Every few months someone asks me whether storage auctions work as a side hustle. The honest answer is yes, but with a lot of caveats that the YouTube videos don't mention. This isn't a passive income stream. It's physical work with irregular payoffs, and whether it's worth your time depends on factors that are specific to your situation.
I started buying storage units while working a full-time job. It took me about three months to figure out a rhythm that worked alongside a regular schedule. Here's what I learned about making storage auctions work as a side hustle — the real version, not the highlight reel.
The Actual Time Commitment
This is where most side hustle content gets dishonest. Storage auctions are not a "few hours a week" activity if you're doing it right. Here's the real breakdown of where your time goes:
Browsing and evaluating listings
Plan on 2-4 hours per week scanning listings across StorageTreasures, LockerFox, and StorageAuctions. You'll look at dozens of listings to find 2-3 worth bidding on. This part is flexible — you can do it from your phone during lunch breaks or in the evening. It doesn't require a specific time slot.
Bidding
Online auctions close at specific times. If you're using auto-bid features, this is minimal time. If you're manually bidding in the final minutes (which many buyers do to avoid driving up the price early), you need to be available when the auction closes. Most auctions close during business hours on weekdays, which can conflict with a day job.
Cleanout
This is the big one. When you win a unit, you typically have 24-72 hours to pay and schedule cleanout.
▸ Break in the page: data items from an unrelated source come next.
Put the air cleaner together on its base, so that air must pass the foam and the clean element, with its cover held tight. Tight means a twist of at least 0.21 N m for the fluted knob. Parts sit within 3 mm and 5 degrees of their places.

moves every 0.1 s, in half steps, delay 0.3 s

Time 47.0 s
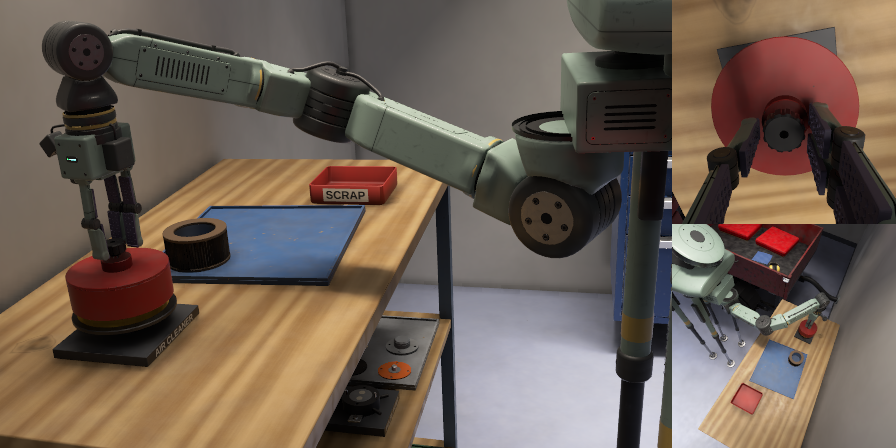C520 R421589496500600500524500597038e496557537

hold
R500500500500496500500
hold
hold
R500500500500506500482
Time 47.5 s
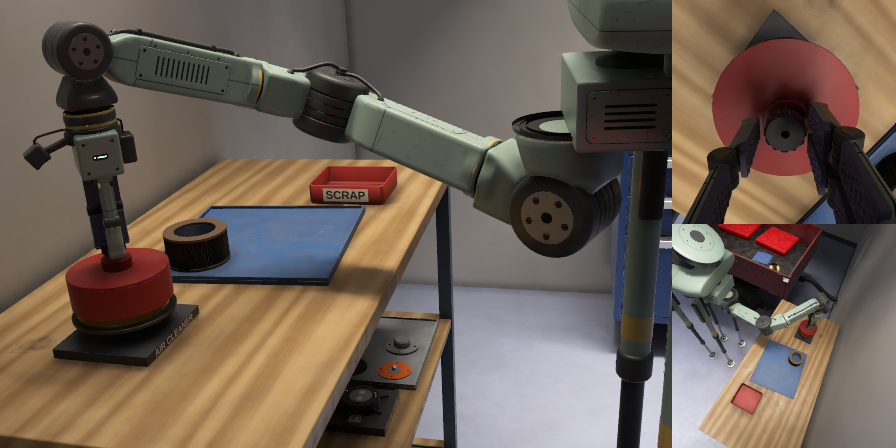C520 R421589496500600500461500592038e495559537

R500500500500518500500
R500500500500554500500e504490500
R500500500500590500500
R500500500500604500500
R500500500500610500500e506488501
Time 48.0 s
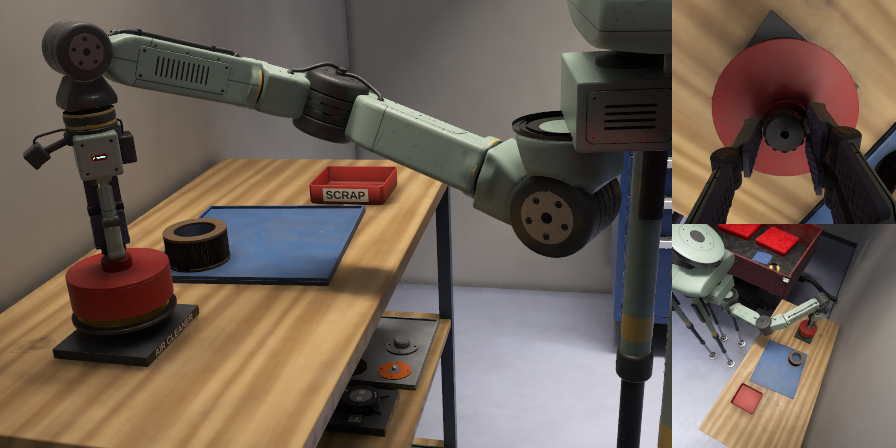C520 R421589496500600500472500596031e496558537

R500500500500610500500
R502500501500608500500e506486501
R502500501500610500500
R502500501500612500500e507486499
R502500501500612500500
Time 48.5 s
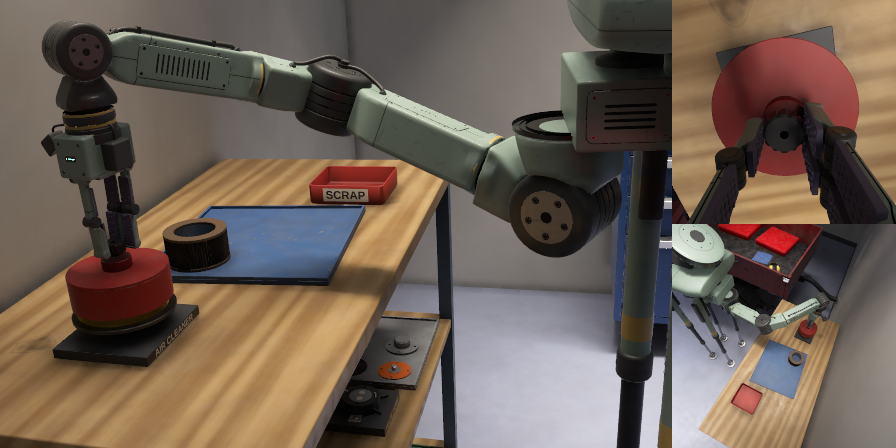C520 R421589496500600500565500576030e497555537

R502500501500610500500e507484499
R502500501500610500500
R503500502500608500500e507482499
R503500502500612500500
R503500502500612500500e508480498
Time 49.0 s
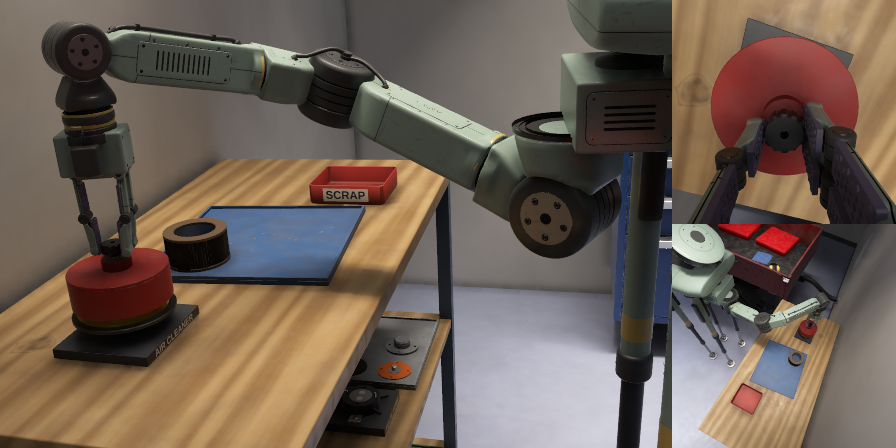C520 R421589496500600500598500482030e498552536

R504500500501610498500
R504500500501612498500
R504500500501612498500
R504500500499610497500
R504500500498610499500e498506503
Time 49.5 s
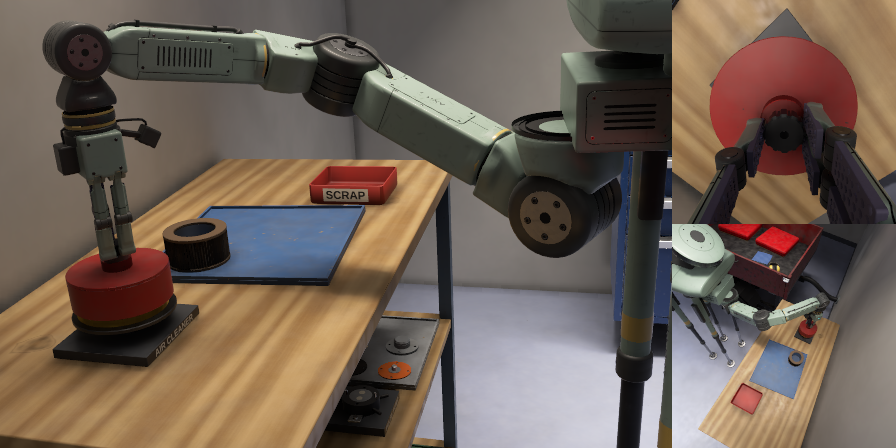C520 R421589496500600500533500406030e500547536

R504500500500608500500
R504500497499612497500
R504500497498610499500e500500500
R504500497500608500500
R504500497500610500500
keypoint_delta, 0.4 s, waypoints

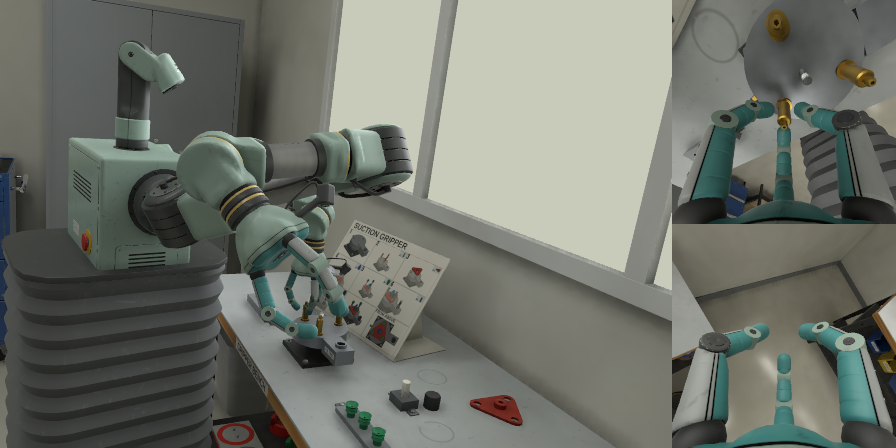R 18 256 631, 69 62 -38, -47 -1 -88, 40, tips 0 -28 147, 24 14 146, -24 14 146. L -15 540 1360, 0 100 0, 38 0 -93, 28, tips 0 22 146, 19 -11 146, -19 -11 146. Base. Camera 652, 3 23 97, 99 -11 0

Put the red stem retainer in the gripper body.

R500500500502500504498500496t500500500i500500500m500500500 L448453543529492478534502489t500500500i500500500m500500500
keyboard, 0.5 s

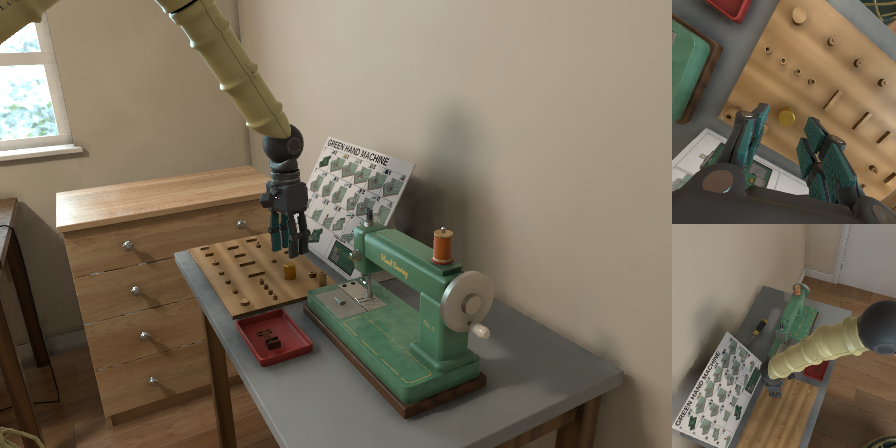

The cleanout itself takes 2-6 hours depending on unit size. You need a truck, basic moving equipment, and enough free time in your schedule to empty the entire unit within the facility's deadline.
For a side hustler with a Monday-Friday job, this means cleanouts happen on weekends. That works, but it means your Saturdays or Sundays are committed when you win a unit.
Sorting, listing, and selling
This is the tail that most people underestimate. After cleanout, you need somewhere to sort items, photograph them, write listings, and manage sales. Listing takes 15-30 minutes per item if you're doing it well. A single unit might produce 15-30 sellable items. That's 8-15 hours of listing work spread across evenings and weekends.
Then there's managing inquiries, scheduling pickups for local sales, packaging and shipping for online sales, and making dump runs for unsellable items.
Realistic weekly total
If you're buying 2-3 units per month as a side hustler, expect to spend 8-15 hours per week on the combined process of browsing, bidding, hauling, sorting, listing, and selling. Some weeks are lighter (just browsing). Some weeks are heavier (cleanout weekend plus listing marathon). It averages out, but it's not smooth.
Realistic Income Expectations
I'm going to be more specific than most guides because vague ranges aren't useful for deciding whether this is worth your time.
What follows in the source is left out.